Die jüngsten Enthüllungen über die Pegasus-Spyware sind nur die neuesten in einer langen Reihe beunruhigender Nachrichten über die digitale Massenüberwachung. Im Zentrum des Problems steht die technologische Möglichkeit für Regierungen und Unternehmen, jeden unter eine vollständige elektronische Überwachung zu stellen und damit das Menschenrecht auf Privatsphäre zu verletzen. Abgesehen von dem schweren Verlust der persönlichen Freiheit, den jeder Einzelne erleidet, der Opfer elektronischer Ausspähung wird, stellt sich eine politische Frage: Wie viel Privatsphäre sind wir bereit, für die Sicherheit vor Bedrohungen zu opfern?

Ein Großteil der Kontroversen um die neuesten Enthüllungen dreht sich um die Tatsache, dass Technologie für die elektronische Überwachung an sogenannte „unterdrückerische Regime“ verkauft wurde. Aber warum sind westliche Regierungen und Unternehmen an der Spitze der Entwicklung digitaler Überwachungstechnologien, die das Menschenrecht auf Privatsphäre ihrer eigenen Bürger verletzen können, wenn sie Freiheit und Demokratie wirklich schätzen? Liegt es nur daran, dass ihre Unternehmen technologisch fortschrittlich genug sind, oder gibt es auch politische Faktoren?

Fangen wir am Anfang des jüngsten Überwachungsskandals an. Eine Gruppe investigativer Reporter enthüllte, dass das israelische Unternehmen NSO Group eine Methode entwickelt hat, um jedes Smartphone, sowohl IPhone als auch Android, zu hacken und dem Angreifer die volle Kontrolle über alle Funktionen des gehackten Telefons zu geben. Dies bedeutet, dass keine Kommunikation, die jemals auf diesem Telefon stattgefunden hat, mehr privat ist. Der Angreifer kann auf alle Daten und Metadaten zugreifen, die auf dem Telefon gespeichert sind, unabhängig davon, ob der Besitzer des Telefons eine Verschlüsselung wie die Messaging-Software Signal und Telegram verwendet hat oder nicht. Darüber hinaus kann der Angreifer auch die Sensoren des Telefons wie Mikrofon, GPS-Standort und Kamera nutzen, um das Opfer des Hacks in Echtzeit auszuspionieren, ohne dass dies das Opfer merkt.
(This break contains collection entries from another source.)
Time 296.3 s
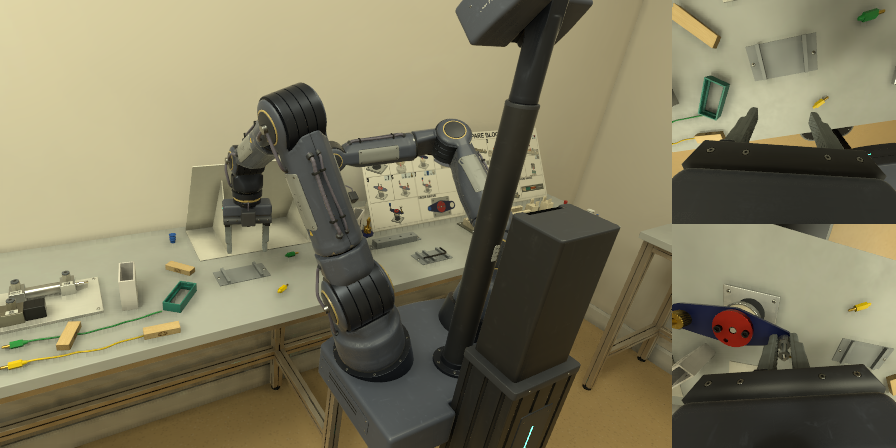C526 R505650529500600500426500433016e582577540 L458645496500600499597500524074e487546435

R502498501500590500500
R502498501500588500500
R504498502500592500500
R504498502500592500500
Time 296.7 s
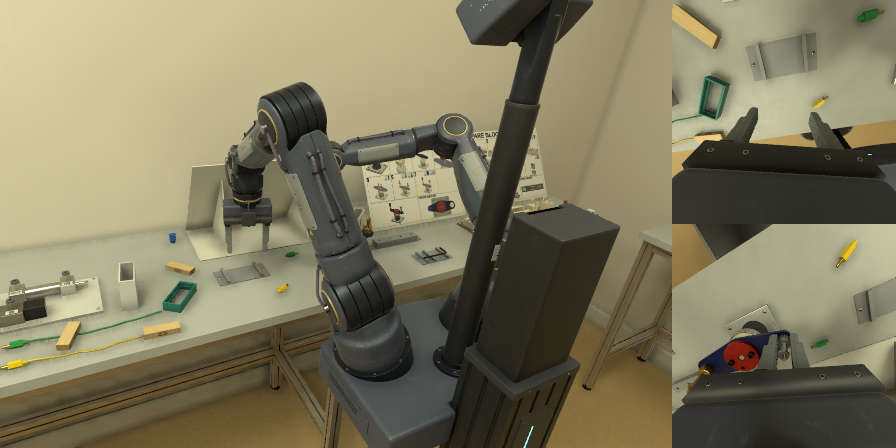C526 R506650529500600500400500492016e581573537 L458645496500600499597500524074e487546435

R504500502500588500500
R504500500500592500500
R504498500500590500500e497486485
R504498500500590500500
Darüber hinaus scheint die NSO Group die Software an eine lange Liste von Regierungen mit fragwürdigen Menschenrechtsbilanzen wie den Vereinigten Arabischen Emiraten und Saudi-Arabien verkauft zu haben, die sie angeblich dazu zu benutzt, um unschuldige Mitglieder der Zivilgesellschaft sowie politische Gegner auszuspionieren. Zu Recht ist eine öffentliche Empörung über diese perfide Praxis entstanden. Warum wurde die leistungsstarke Technologie an Regierungen und Organisationen mit bekannten Menschenrechtsverletzungen verkauft? Warum wurde jenen diese fortschrittlichen Spionagetools zur Verfügung stellen, die sie wahrscheinlich nicht selbst entwickeln könnten? Dies ist sicherlich eine berechtigte moralische Frage, die gestellt werden muss. Es entsteht der Verdacht, dass für den richtigen Geldbetrag alle Werte, die der aufgeklärten Menschheit am Herzen liegen, diese zum Verkauf stehen.

Erinnern wir uns, dass Artikel 12 der Allgemeinen Erklärung der Menschenrechte der UNO besagt, dass Privatsphäre ein Menschenrecht ist. Willkürliche Eingriffe in die Privatsphäre einer Person gelten als Verletzung der Menschenrechte. Wenn Unternehmen und Regierungen frei in die Privatsphäre eingreifen können, kommen sie der Möglichkeit, Rede- oder andere Rechte zu verletzen, einen Schritt näher. Viele Regierungen verbieten bestimmte Redewendungen, bestimmte Religionen, bestimmte Beziehungen, bestimmte Proteste und bestimmte Transaktionen, die andere Länder als offensichtlich menschenwürdig erachten. Mit anderen Worten, gemäß Artikel 12 haben Menschen ein Recht auf Privatsphäre – und nur im Rahmen eines begründeten Verdachts einer Straftat sollten Regierungen in der Lage sein, rechtmäßige Maßnahmen zu ergreifen, um Informationen zum Beweis der Straftat zu sammeln.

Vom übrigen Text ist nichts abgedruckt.